The symptoms of the affection usually begin with a slight swelling in the outer upper part of the orbit by which the eye is pressed out of its normal position. As the swelling increases, which is usually a very slow process, the exophthalmus increases also and the eye 'is pressed down, in and forward, while up and outward movements become restricted. This is usually accompanied by diplopia. Gradually the outer part of the upper eyelid is pressed more forward, its folds disappear and it appears elongated. At this time, if not before, it is possible to feel the tumor at the location mentioned, and, perhaps, to see parts of it protruding under the conjunctiva when turning the upper eyelid. It may appear solid or lobulated to the palpating finger and it may feel hard or semi soft and elastic, according to its consistency; yet it is probably impossible to make a diagnosis as to its nature from these symptoms.

As the growth goes on the lid can neither be lifted nor does it fully cover the protruding eyeball. The veins of the lid and of the temple appear engorged. If the tumor grows more rapidly backward into the orbit, it may form a shell, so to speak, behind the eyeball, and thus produce an exophthalmus in an almost straightforward direction as we are accustomed to see due to tumors of the optic

nerve.

If the tumor is allowed to grow further, the exposed cornea sloughs or dries out.

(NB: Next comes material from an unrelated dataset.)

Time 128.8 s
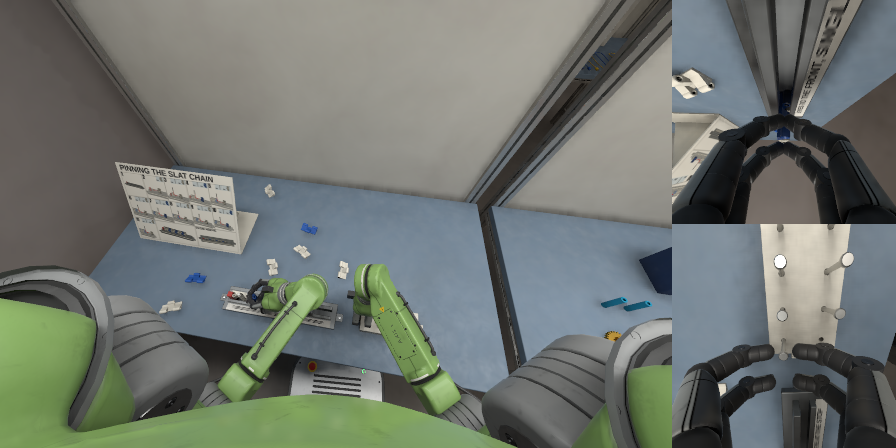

During this gradual development of the tumor the patients sometimes suffer from considerable pain, others complain only of the diplopia, and this latter symptom may disappear when the eyeball is so far pressed down that the lower lid covers the pupillary area.

The only etiological factor which in the reported cases is sometimes stated is a previous injury of some kind or other to the temple on the affected side.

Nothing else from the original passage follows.